Question

Find the set of values of $p$ for which the angle between the vectors

$\vec{V_1}=x^2\hat{i}+2p\hat{j}+\frac{1}{2}\hat{k}$

$\vec{V_2}=p\hat{i}+x\hat{j}+\hat{k}$ is acute $\forall x\in R$.

$\Rightarrow \vec{V_1}.\vec{V_2}>0$ - For acute angle

Answer 1

The set of values of $p$ is $[0, \frac{1}{2})$.

Answer 2

The angle between two vectors $\vec{V_1}$ and $\vec{V_2}$ is acute if their dot product is positive, i.e., $\vec{V_1} \cdot \vec{V_2} > 0$.

Given vectors are: $\vec{V_1} = x^2\hat{i} + 2p\hat{j} + \frac{1}{2}\hat{k}$ $\vec{V_2} = p\hat{i} + x\hat{j} + \hat{k}$

Calculate the dot product: $\vec{V_1} \cdot \vec{V_2} = (x^2)(p) + (2p)(x) + \left(\frac{1}{2}\right)(1)$ $\vec{V_1} \cdot \vec{V_2} = px^2 + 2px + \frac{1}{2}$

We need this expression to be strictly positive for all $x \in R$: $px^2 + 2px + \frac{1}{2} > 0 \quad \forall x \in R$

We consider two cases for the coefficient of $x^2$:

Case 1: $p = 0$ If $p=0$, the inequality becomes: $(0)x^2 + 2(0)x + \frac{1}{2} > 0$ $\frac{1}{2} > 0$ This statement is true. Thus, $p=0$ is a valid value for which the angle is acute for all $x \in R$.

Case 2: $p \neq 0$ If $p \neq 0$, the expression $px^2 + 2px + \frac{1}{2}$ is a quadratic in $x$. For a quadratic expression $Ax^2 + Bx + C$ to be strictly positive for all real $x$, two conditions must be met:

1. The leading coefficient $A$ must be positive ($A > 0$).
2. The discriminant $D$ must be negative ($D < 0$), indicating no real roots, so the parabola never touches or crosses the x-axis.
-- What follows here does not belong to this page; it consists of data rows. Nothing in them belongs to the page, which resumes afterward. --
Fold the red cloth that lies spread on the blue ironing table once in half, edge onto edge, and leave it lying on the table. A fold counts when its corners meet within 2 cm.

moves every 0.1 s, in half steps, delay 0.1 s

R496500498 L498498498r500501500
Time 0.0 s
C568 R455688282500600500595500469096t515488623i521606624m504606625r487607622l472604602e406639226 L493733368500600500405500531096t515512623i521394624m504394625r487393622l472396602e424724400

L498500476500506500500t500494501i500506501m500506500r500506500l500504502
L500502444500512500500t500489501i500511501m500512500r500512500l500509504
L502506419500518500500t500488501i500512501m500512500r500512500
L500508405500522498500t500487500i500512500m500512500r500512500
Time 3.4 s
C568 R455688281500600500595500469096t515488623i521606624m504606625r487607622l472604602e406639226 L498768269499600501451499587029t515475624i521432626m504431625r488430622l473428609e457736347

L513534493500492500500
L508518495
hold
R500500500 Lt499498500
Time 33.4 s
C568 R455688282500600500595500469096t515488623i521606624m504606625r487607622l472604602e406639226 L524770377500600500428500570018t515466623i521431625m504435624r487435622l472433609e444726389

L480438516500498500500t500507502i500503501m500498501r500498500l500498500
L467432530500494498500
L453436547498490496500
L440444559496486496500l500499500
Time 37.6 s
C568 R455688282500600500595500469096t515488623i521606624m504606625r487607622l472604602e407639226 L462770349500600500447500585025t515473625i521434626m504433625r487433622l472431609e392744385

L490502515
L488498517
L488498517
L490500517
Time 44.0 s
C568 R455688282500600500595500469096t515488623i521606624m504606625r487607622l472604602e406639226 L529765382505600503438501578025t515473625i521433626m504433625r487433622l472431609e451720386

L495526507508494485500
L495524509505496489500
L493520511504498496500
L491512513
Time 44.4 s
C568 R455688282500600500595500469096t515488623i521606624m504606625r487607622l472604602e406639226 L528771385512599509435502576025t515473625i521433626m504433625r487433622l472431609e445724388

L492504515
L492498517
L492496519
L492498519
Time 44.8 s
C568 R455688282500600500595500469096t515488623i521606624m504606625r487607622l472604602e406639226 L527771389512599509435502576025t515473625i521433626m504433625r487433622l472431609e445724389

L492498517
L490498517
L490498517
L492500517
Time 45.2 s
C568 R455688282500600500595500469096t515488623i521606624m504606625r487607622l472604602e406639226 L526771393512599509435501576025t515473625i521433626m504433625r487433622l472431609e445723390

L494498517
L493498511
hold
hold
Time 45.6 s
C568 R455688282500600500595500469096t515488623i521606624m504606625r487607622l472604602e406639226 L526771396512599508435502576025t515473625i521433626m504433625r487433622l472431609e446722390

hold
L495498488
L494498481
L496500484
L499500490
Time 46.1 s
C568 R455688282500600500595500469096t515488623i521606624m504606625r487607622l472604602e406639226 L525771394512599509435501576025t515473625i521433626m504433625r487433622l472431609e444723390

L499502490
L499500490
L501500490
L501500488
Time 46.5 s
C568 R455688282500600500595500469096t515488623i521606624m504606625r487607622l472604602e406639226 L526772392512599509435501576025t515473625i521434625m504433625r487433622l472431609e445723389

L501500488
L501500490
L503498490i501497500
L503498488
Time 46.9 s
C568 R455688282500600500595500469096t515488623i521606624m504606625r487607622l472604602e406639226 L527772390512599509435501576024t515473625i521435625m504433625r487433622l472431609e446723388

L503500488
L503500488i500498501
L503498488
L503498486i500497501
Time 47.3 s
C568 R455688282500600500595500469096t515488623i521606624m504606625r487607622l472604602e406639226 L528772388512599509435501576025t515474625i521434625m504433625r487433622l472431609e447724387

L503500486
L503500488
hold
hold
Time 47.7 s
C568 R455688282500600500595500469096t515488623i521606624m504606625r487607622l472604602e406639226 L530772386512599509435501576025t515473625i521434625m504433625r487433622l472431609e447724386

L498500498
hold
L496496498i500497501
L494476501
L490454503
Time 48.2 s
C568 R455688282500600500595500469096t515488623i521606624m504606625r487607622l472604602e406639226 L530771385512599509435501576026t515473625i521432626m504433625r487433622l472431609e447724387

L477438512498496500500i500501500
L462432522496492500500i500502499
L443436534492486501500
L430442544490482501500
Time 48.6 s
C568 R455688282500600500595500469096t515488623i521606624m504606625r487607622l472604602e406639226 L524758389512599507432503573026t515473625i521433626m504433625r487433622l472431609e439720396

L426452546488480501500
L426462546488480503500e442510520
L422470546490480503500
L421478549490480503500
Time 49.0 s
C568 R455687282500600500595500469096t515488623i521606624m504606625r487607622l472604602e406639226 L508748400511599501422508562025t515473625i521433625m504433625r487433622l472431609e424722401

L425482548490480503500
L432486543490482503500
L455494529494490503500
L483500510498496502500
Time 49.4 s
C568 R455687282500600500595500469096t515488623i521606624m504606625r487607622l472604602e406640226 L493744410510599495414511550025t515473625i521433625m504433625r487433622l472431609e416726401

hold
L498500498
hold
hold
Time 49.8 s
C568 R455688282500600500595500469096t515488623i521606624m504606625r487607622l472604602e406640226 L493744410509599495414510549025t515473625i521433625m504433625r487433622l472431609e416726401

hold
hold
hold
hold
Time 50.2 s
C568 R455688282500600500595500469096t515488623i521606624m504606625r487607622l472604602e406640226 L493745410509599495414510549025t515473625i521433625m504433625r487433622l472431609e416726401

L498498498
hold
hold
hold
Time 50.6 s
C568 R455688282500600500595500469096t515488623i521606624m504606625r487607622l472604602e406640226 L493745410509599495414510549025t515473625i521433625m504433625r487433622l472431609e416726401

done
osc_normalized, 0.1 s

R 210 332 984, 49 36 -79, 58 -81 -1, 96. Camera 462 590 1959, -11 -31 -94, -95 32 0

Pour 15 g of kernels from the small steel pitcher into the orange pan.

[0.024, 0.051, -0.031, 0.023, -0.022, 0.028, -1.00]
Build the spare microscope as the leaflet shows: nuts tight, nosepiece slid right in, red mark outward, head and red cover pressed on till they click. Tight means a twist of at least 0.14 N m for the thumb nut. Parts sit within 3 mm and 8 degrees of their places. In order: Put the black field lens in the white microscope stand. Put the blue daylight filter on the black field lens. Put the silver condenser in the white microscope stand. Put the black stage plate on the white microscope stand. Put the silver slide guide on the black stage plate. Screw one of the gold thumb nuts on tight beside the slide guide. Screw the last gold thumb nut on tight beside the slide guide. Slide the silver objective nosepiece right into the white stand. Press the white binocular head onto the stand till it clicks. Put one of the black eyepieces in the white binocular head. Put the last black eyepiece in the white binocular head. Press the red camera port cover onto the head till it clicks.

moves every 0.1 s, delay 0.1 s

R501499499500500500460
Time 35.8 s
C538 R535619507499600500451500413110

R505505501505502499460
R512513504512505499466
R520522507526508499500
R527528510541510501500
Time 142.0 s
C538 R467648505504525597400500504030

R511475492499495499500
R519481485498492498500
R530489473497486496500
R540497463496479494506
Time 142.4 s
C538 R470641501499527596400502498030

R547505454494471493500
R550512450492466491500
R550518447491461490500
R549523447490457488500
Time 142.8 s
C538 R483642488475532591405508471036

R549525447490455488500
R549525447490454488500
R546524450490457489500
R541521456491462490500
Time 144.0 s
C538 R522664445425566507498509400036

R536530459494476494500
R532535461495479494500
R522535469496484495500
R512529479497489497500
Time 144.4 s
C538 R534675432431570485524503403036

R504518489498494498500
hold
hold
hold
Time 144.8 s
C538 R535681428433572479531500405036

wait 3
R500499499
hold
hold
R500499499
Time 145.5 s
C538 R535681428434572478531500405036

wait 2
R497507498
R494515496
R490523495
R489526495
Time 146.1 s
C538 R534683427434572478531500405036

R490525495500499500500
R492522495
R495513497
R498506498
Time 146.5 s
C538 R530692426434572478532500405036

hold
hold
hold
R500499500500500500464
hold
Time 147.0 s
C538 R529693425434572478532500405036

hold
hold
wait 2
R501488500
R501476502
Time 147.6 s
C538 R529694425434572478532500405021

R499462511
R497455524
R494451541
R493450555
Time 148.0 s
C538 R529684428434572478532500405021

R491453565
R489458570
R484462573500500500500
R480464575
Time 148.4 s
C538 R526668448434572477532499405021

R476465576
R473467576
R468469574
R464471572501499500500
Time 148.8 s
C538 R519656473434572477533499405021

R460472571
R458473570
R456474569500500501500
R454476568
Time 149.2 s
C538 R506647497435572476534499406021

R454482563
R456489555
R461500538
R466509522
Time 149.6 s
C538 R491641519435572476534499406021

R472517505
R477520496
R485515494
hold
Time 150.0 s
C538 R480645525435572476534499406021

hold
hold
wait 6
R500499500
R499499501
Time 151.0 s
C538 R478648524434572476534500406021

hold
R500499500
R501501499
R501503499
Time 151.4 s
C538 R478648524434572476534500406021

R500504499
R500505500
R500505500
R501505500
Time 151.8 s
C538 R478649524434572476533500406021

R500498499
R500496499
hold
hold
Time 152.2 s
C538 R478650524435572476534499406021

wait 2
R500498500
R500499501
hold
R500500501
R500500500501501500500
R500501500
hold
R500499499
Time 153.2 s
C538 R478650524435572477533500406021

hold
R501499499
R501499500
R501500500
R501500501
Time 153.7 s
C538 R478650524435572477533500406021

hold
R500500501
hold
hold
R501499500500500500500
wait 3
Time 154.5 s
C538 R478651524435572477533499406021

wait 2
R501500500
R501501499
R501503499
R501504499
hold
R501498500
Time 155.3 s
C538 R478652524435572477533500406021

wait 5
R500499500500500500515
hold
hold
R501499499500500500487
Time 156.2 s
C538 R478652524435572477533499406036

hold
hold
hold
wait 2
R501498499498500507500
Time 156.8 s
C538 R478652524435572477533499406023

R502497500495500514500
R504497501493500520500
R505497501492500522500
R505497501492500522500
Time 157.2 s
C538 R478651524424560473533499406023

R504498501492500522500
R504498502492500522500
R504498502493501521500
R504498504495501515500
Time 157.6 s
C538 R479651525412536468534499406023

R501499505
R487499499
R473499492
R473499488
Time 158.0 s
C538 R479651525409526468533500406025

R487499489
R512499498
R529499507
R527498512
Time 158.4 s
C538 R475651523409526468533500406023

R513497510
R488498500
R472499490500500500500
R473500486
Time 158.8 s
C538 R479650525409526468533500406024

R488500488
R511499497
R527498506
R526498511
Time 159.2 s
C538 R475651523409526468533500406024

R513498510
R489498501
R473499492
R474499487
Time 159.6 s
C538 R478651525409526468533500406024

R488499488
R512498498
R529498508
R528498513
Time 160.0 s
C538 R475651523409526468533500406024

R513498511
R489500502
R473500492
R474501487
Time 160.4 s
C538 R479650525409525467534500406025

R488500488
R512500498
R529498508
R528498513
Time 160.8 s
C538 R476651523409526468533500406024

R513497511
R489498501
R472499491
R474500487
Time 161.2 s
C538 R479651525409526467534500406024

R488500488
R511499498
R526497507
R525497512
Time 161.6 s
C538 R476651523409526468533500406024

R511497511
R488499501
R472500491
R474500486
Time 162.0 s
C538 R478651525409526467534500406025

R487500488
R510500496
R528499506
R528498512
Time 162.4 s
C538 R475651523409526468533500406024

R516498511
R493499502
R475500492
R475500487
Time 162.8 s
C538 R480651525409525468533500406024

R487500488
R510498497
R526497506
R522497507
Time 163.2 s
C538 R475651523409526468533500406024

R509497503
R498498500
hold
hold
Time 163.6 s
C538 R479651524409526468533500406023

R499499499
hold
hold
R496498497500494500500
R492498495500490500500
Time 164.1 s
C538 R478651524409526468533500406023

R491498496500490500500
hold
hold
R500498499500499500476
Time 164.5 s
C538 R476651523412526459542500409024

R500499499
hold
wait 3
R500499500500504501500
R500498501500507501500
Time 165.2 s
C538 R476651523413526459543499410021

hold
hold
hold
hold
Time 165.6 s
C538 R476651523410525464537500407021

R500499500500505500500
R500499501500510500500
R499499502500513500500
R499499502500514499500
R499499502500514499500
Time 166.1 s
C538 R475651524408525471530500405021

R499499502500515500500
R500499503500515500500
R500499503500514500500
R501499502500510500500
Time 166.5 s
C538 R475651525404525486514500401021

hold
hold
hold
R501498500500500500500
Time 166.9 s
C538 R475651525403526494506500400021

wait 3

In our quadratic $px^2 + 2px + \frac{1}{2}$, we have $A=p$, $B=2p$, and $C=\frac{1}{2}$.

Condition 1: $p > 0$.

Condition 2: $D < 0$ The discriminant $D$ is $B^2 - 4AC$. $D = (2p)^2 - 4(p)\left(\frac{1}{2}\right)$ $D = 4p^2 - 2p$ We need $D < 0$: $4p^2 - 2p < 0$ Factor out $2p$: $2p(2p - 1) < 0$ To solve this inequality, we find the roots of $2p(2p-1)=0$, which are $p=0$ and $p=\frac{1}{2}$. Since the parabola $4p^2-2p$ opens upwards, $2p(2p-1)$ is negative between its roots. So, $0 < p < \frac{1}{2}$.

Combining Condition 1 ($p>0$) and Condition 2 ($0 < p < \frac{1}{2}$), the intersection is $0 < p < \frac{1}{2}$.

Conclusion: From Case 1, $p=0$ is a valid value. From Case 2, $0 < p < \frac{1}{2}$ are valid values. Combining both cases, the set of values for $p$ is $[0, \frac{1}{2})$.